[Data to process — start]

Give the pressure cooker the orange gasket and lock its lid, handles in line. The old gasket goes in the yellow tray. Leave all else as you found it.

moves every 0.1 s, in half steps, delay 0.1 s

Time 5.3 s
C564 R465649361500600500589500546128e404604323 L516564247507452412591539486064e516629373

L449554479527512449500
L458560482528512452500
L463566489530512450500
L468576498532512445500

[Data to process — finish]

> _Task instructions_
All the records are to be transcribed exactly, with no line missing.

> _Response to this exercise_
Give the pressure cooker the orange gasket and lock its lid, handles in line. The old gasket goes in the yellow tray. Leave all else as you found it.

moves every 0.1 s, in half steps, delay 0.1 s

Time 5.3 s
C564 R465649361500600500589500546128e404604323 L516564247507452412591539486064e516629373

L449554479527512449500
L458560482528512452500
L463566489530512450500
L468576498532512445500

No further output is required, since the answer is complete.